На следующее утро, в трудный день понедельник, тринадцатого числа, я подъехала к редакции одновременно с пятьюдесятью пожарными расчетами. Офис сгорел. До тла. Обвалилось несколько этажей, мой ноутбук и жесткие диски с копиями даже не нашли…
Кое-что восстановила по отрывкам (какие-то куски распечатывала для правки, какие-то пересылала друзьям). Чуть меньше половины текста пришлось переписывать заново. Мне казалось, я помнила все почти дословно. И вдруг обнаружила, что сюжетная линия отклонилась. И, как водится, со стороны все стало выглядеть по-другому. Проявились новые идеи, высветились иные факты, обнаружились дополнительные совпадения. Возникла необходимость написать продолжение…
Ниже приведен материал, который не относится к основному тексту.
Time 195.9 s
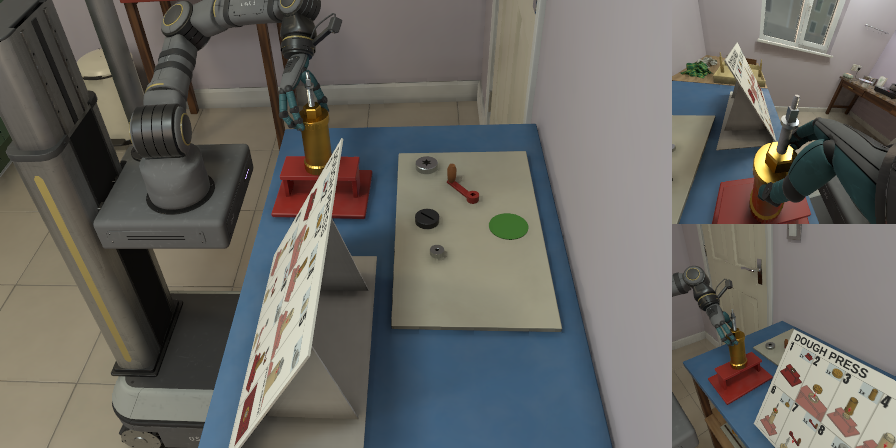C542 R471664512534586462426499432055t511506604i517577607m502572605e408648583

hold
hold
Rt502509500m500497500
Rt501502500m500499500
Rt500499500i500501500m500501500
Так получилась дилогия "Крыжовенное варенье" и "Год нерожденного ребенка".
ЧАСТЬ 1. ПЕРЕПОЛОХ
Москва, февраль-март 2000 года
«Тьма, словно театральный декоратор, устраивает нам пространственно-визуальные фокусы. На сцене это называется эффектом черного задника. А на улице… на улице никак не называется. Или называется реальным ужасом. Подворотня вдруг превращается в таинственную пещеру. Грязная лужа раздается до размеров бездонного омута. Оступишься — сгинешь…» — Ольга Лобенко семенила ножками по обледеневшему тротуару и пыталась на ходу сочинить «умняшку».
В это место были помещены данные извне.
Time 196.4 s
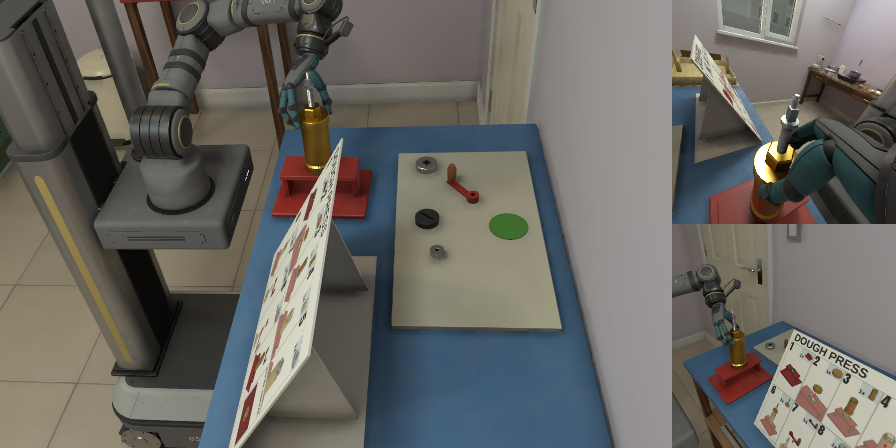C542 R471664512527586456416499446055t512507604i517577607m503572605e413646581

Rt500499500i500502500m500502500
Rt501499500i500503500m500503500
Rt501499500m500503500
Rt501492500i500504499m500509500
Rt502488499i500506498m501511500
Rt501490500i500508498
Так она называла рожденный в голове экспромт, красивое иносказательное выражение. На подобные творчески-мозговые атаки девушка шла всякий раз, когда хотела избавить психику от чего-то вредного: уныния, злобы, зависти…
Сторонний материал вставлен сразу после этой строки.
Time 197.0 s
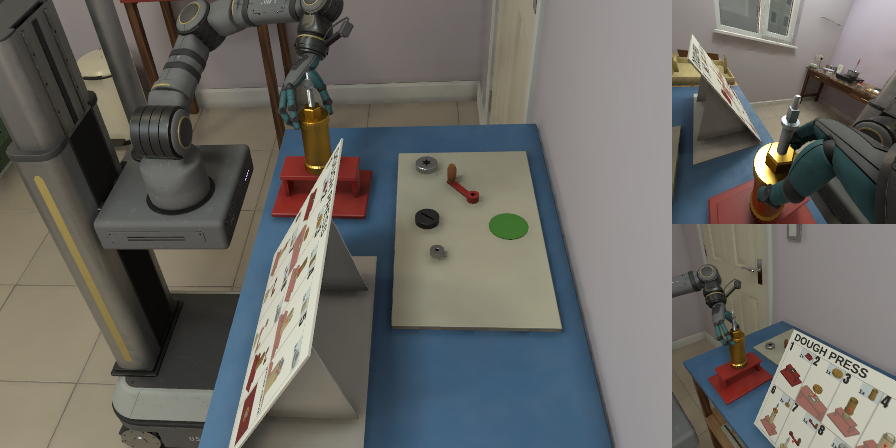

В данный момент психике госпожи Лобенко угрожал панический страх. Чья-то внушительная тень тащилась параллельно: не сворачивала, не обгоняла, не отставала. Повернуть голову и выяснить, кто это, девушка боялась, потому что твердо знала: «Нервозное поведение жертвы провоцирует маньяка на насильственные действия», эту заповедь Лобенко вынесла в своей крашеной блондинистой головке прямо из стен институтского кружка по самообороне.
«Интересно, он ограничится изнасилованием или все-таки убьет меня? И если убьет, как скоро мой захолоделый трупик найдут под кустиком? Наверное, только под утро. А опознают вообще через неделю. В предстоящие выходные про меня никто не вспомнит. Потом всполошатся: «Ах, она не вышла на работу!» Немного подождут, начнут обзванивать общих знакомых… Стоп! У меня ж с собой служебное удостоверение, — это меняет дело», — мысли неслись, как перепуганные куры, без оглядки и в разные стороны.
«Бом-бом», — стучало в голове. «Шлеп-шлеп», — вторили разбухшие ботинки.
«Завтра же о моем убийстве сообщат в Останкино. При входе в телецентр повесят портрет с черной ленточкой в правом нижнем углу. Или левом? Интересно, это принципиально, в какой угол вешать траурную ленту? Лично мне без разницы. Зато не все равно, что за снимок они возьмут. Уж лучше бы попросили фотографию у Верочки, гримера. Мы с ней как-то в выходной гуляли по ВВЦ, а перед этим она меня с таким старанием накрасила. Чудные фотки получились, жизнерадостные. И стрижка у меня тогда была удачная…»
— Не могу! Не могу больше за тобой поспевать! — Заговорившая «тень» схватилась за левый бок. — Сейчас сердце выпрыгнет из груди, а то и откуда-нибудь пониже, из пятки… — И добавила: — Дочка, давай держаться вместе, пока по пути.
Только тут страх отпустил Ольгу: голос был женский и явно не молодой. Как же она сразу не заметила, плечи-то у «внушительного» силуэта — бабские, покатые, сглаженные цветастым павловопосадским платком. Ольга впервые видела столь высокую и крупную старушку. Когда проходили под фонарем, нарочно заглянула в лицо попутчице, проверить, не ошиблась ли с возрастом. Вдоль лба и по контуру щек — глубокие морщины, под глазами — потемневшие припухлости, следы долгой, вдумчивой жизни. Да, ей никак не меньше шестидесяти пяти!